When older generations talk about the late ’60s and ’70s, they often describe them as simpler, almost idyllic times. From bold fashion to roller skates, they seemed to have it all—but most will argue that the best part was the music. Cheap concert tickets made it even better. Back then, people could simply show up at the box office the day of a show and walk away with seats, something nearly unthinkable today. While box offices still exist, they’re usually a last hope rather than a first option, and most people leave empty-handed. The best-case scenario is managing to find an open box office; the worst is waiting in line for nothing. Even when tickets are available, success depends heavily on the artist’s popularity. For smaller artists, it’s possible; for bigger ones, it often means camping out overnight—only to still leave without tickets. The risk of buying tickets at the box office is higher than it once was, and so are the prices. 

The best chance of getting tickets today is through online ticketing sites, which often have multiple fees. Despite the ease of buying tickets from the comfort of your own home, the joy is immediately taken away once you see the additional $80 service fee added to your total ticket price. Those who wanted to see bigger artists in the ’60s and ’70s weren’t paying nearly as much as the service fees or taxes added to tickets today. A Jackson Five ticket in 1971 cost a maximum $6, which is about $48.12 today. For a household name, that price is unimaginable now.

Bread Concert Crowd Shot
Bread performing at the Hampton Coliseum

So why does it feel like concert tickets keep getting more expensive? A major factor is how today’s artists are perceived in an age of constant access.While statistics may lead people today to believe that their favorite artists are known more worldwide than those from the past who are considered household names, access to music today versus in the 60s and 70s plays a huge role. The ability to discover new music today is incomparable to past decades. Listeners no longer need to buy a CD, record, or cassette. Everything is instantly accessible through apps. The price of a full-album vinyl record in the 1960s was an average of $0.99, which is way cheaper than the $20 or $30+ we see today for the same thing. While that may have been worth it then, today that .99 cents is worth around $11, which is the average price of a music streaming service. With that, you’re not just getting a single album; you’re getting thousands that you can listen to whenever, as long as the bill is paid. Even those who don’t want to pay for music have more access to music than in the past, thanks to free versions of music streaming apps. While that may explain the higher ticket sales and streaming numbers, it doesn’t fully explain the dramatic increase in concert length.

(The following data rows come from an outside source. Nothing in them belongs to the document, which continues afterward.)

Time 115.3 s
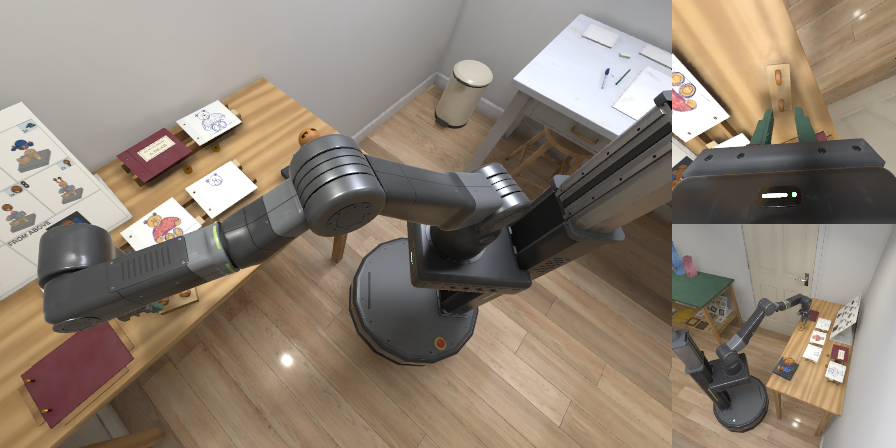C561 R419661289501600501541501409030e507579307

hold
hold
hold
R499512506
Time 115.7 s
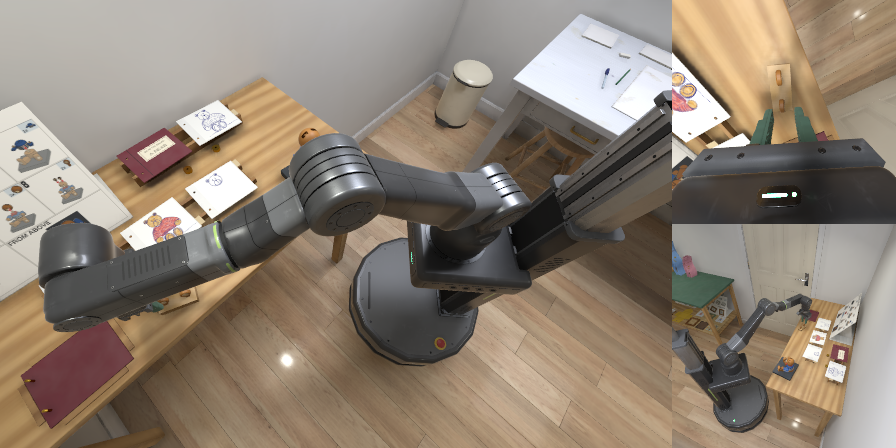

Most concerts today average about 1.5 hours, but top artists like Beyoncé and Taylor Swift regularly perform for three. Some credit this to their long careers and to the desire to give fans something meaningful in return for decades of support. Many artists also want to build immersive, conceptual shows that serve as the final expression of an album, and Beyoncé’s Cowboy Carter tour is a perfect example. A few moments from the show stuck with me, especially as a history major. The visual narrative was immersive, though I know some struggled with the aesthetic she embraced. From the beginning, it was clear that Beyoncé intended to reclaim country music—a genre pioneered by Black artists yet one that often excludes them today. With that came the American flags and bald eagles commonly associated with the genre, which lost a few people. Then she performed the “Star-Spangled Banner,” a moment that ruffled feathers even further. What many didn’t realize was that she sang Jimi Hendrix’s 1969 Woodstock rendition, widely viewed as an anti-war statement during the Vietnam era. Beyoncé’s version sounded haunted and eerie, shifting the atmosphere entirely. After she finished, she walked offstage as a message appeared on the screen: “Never ask permission for something that already belongs to you.” That sentiment encapsulated the album’s entire theme of reclamation. Moments like these, paired with nearly hour-long albums, openers, interludes, and songs from past projects, naturally stretch today’s biggest shows to three hours. Advancements in technology also keep audiences entertained during breaks through cinematic interludes, eliminating the downtime that once shortened shows. All of these elements—longer sets, elaborate visuals, and high-tech production—make modern concerts far more expensive to produce, a cost that inevitably gets passed on to fans in the form of higher ticket prices.

The Searchers Fan Poster
Fans holding up signs at The Searchers concert

Today, concert culture is different in many ways from what it was in the late ’60s and ’70s. While we still see super fans who are willing to travel great distances to see their favorite artists, the number of shows people are eager to travel to see is extreme. In the past, it wasn’t unusual for people to hop on a train or go on a road trip to see their favorite band at a music festival. In modern times, it’s quite similar to people catching flights to see their favorite artists perform, sometimes in multiple cities. Because artists now do fewer tour stops and concentrate on performances in major cities, many fans turn concert trips into mini-vacations. Many fans have admitted to choosing a tour date in a city with more to do rather than attend a concert closer to home. The reason being, if they’re going to travel to see the show anyway, why not go somewhere they’ve always wanted to visit? 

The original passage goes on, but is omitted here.